Qualora si volesse arricchire l’ambiente con accessori come candele, incensi o lampade con luci soffuse, niente e nessuno vieta di farlo. La cosa più importante è concentrarsi solo su questa attività senza distrazioni esterne come cellulari, o persone che potrebbero distogliervi dall’attività. Il primo mondo che l’allievo deve scoprire è quello degli “asana”, ovvero degli atteggiamenti posturali tipici dello yoga. Queste posizioni si possono scoprire prima da un punto di vista muscolo-articolare, poi, in modo pratico. Le posizioni non si possono classificare “facili” o “difficili” perché il grado di difficoltà non può essere stabilito oggettivamente o a priori, ma dipende da persona a persona. Certo è che ci sono alcune posizioni adatte ai principianti, altre ritenute più “avanzate”. Il primo esercizio che di solito l’aspirante è “il saluto al sole”.

Successivamente, dopo la prima posizione sopramenzionata, si consiglia di passare alla fase statica della lezione spesso ritenuta più complessa tanto a livello fisico che mentale.

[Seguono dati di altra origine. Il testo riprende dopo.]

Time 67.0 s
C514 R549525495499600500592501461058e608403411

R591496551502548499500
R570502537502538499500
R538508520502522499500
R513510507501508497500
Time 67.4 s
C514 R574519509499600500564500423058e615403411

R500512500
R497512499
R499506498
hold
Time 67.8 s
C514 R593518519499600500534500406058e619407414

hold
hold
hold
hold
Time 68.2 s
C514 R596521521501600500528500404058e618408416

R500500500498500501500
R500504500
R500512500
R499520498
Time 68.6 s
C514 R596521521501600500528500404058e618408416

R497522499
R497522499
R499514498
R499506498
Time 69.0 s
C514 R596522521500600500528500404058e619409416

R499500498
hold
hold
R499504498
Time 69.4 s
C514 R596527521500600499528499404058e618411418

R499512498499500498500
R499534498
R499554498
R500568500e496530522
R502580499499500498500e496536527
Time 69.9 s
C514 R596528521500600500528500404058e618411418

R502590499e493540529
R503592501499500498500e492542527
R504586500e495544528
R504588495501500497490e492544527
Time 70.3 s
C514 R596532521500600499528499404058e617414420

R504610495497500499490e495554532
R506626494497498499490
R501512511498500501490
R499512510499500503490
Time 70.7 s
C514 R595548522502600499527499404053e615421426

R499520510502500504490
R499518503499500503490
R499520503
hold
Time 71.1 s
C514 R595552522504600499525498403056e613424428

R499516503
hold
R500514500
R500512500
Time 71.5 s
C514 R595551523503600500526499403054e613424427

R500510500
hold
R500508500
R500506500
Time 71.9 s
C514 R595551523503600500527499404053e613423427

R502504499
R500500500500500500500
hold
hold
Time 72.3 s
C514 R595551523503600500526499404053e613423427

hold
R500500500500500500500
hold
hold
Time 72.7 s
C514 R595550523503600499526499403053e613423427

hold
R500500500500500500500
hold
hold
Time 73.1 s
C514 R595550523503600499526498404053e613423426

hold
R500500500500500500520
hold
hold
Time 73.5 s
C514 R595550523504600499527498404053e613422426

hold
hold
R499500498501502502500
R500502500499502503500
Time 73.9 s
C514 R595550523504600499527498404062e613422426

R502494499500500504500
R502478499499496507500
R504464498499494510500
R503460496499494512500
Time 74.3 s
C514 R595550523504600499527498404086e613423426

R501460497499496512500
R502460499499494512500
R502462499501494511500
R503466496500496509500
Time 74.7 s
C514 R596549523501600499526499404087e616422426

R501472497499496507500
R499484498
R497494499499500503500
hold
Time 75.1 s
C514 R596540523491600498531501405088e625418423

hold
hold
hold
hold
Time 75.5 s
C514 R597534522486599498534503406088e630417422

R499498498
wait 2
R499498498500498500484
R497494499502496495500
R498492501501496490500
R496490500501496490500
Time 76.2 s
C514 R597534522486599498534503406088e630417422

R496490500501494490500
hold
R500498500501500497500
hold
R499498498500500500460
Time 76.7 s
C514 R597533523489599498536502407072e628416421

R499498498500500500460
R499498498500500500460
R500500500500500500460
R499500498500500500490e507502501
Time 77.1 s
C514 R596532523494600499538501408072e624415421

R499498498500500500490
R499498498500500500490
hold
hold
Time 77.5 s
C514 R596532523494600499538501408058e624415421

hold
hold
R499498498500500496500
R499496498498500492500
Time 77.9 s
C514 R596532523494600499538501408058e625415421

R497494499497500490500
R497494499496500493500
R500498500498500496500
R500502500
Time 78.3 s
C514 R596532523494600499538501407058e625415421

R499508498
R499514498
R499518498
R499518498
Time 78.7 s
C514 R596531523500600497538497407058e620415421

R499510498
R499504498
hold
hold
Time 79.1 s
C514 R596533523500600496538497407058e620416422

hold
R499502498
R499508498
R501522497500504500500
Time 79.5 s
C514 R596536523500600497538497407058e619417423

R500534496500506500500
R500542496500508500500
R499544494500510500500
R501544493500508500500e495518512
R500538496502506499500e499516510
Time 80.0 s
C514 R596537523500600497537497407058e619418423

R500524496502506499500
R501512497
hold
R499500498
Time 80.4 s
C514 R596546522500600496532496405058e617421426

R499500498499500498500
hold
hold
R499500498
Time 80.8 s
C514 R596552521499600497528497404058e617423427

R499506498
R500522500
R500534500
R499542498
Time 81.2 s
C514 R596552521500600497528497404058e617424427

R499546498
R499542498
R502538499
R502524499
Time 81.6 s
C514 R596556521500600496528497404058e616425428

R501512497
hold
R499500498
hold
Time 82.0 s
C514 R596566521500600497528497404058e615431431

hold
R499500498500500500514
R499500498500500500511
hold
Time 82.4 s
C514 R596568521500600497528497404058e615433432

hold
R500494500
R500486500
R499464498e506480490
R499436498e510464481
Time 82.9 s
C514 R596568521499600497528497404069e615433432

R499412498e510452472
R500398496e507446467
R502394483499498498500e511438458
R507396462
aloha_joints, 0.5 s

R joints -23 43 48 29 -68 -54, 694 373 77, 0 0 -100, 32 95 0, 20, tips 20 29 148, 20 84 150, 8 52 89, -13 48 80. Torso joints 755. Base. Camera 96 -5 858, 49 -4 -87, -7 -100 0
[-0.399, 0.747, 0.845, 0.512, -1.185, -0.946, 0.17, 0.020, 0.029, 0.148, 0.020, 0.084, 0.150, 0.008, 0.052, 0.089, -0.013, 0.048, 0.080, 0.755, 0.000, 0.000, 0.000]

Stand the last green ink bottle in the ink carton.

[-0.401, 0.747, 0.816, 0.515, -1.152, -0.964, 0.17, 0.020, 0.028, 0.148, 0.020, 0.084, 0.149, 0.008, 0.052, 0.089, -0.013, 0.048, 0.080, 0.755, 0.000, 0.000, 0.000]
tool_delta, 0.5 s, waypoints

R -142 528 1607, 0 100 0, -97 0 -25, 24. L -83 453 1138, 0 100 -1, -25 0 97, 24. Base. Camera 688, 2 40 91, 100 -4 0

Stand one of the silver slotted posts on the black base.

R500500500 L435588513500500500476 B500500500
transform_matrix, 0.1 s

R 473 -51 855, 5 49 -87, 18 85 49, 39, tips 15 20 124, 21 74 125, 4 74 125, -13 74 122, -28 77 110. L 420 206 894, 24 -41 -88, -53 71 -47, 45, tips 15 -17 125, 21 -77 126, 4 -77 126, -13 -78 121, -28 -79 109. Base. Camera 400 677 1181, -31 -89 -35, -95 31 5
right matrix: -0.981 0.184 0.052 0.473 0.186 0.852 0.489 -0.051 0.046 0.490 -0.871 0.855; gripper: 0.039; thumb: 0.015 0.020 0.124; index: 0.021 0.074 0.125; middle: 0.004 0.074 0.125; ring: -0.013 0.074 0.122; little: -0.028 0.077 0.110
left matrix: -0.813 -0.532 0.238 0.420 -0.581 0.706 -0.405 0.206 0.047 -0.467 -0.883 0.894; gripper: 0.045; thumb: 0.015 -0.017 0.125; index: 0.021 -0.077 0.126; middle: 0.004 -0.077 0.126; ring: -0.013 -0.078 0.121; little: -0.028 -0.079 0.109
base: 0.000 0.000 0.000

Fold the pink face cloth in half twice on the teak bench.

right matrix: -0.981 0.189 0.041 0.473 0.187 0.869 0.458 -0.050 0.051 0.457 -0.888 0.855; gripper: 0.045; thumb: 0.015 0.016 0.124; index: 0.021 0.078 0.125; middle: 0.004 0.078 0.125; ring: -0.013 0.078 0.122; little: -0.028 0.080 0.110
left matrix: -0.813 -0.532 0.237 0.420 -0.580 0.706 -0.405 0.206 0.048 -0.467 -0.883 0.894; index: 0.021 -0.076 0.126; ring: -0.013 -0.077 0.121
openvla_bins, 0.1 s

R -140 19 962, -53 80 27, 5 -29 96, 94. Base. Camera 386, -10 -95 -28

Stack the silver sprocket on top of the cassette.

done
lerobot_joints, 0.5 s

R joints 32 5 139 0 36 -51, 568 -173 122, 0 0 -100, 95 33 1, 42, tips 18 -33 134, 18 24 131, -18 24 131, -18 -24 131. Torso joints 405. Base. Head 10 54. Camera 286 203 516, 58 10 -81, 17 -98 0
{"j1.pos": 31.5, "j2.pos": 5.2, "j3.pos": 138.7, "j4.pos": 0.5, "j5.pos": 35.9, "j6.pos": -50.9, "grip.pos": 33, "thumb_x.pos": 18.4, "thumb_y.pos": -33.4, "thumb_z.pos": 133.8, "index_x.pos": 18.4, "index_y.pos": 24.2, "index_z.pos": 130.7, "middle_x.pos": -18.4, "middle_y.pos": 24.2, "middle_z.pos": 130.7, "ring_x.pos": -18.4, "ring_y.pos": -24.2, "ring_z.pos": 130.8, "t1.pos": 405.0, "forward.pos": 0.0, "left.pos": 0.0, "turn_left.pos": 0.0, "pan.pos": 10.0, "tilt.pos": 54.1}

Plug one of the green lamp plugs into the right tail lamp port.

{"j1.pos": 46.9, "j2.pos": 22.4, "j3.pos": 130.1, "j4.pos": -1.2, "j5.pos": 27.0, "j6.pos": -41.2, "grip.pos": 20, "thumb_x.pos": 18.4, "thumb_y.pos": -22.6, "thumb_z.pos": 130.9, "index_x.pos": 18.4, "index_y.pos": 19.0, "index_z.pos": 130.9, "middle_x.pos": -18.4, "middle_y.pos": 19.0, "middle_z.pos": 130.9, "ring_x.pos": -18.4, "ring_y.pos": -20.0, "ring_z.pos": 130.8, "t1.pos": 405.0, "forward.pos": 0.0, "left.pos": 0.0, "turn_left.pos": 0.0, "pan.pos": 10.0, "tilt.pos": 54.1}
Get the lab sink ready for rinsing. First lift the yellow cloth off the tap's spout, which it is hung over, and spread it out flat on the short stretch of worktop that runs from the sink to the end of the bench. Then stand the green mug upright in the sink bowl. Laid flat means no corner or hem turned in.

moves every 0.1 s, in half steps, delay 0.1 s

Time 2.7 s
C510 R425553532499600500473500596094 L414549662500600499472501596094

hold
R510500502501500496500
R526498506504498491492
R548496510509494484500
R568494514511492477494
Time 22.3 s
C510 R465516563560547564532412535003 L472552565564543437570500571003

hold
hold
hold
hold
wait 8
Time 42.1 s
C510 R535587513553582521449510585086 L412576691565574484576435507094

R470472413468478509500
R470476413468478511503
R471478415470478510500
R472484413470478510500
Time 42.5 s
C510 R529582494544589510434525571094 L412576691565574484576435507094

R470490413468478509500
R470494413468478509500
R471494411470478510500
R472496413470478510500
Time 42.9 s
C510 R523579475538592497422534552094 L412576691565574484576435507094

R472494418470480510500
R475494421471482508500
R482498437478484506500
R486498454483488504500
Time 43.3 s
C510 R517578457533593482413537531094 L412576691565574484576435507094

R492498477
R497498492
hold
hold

Parliamo delle posizioni sedute, dalle quali si può partire scegliendo quelle con le quali l’allievo può avere familiarità, in quanto usate anche nella ginnastica tradizionale. Tra queste possiamo menzionare la posizione della pinza o il triangolo a terra, tutti esempi di piegamento in avanti. Per quanto concerne, invece, i piegamenti all’indietro, le varianti più semplici della locusta o della posizione del ponte potranno essere conosciute facilmente con la pratica. Ma abbiamo parlato prima di una parte statica, infatti lo yoga non è mero esercizio fisico, dunque le posture vanno arricchite da un’attenzione al respiro che deve essere costante. Questa dovrebbe comportare una concentrazione completa sull’asana, cioè sulla posizione eseguita. Quando il tempo di mantenimento si considera eseguito, si scioglie la pozione e successivamente si passa alla fase di rilassamento che può essere realizzata a terra ad esempio con la posizione del cadavere o accovacciata con la posizione del bambino, ma anche seduta.

Questi sono solo alcuni consigli per incoraggiare tutti coloro che decidono di avvicinarsi allo yoga autonomamente. Si deve ricordare che comunque un insegnante qualificato è un aiuto fondamentale per chiunque voglia approfondire il cammino dello yoga. L’allievo praticante potrà, in ogni modo, trovare ampi chiarimenti di questi asana in molti testi oltre che sul web con immagini che indicano di volta in volta le posizioni da assumere.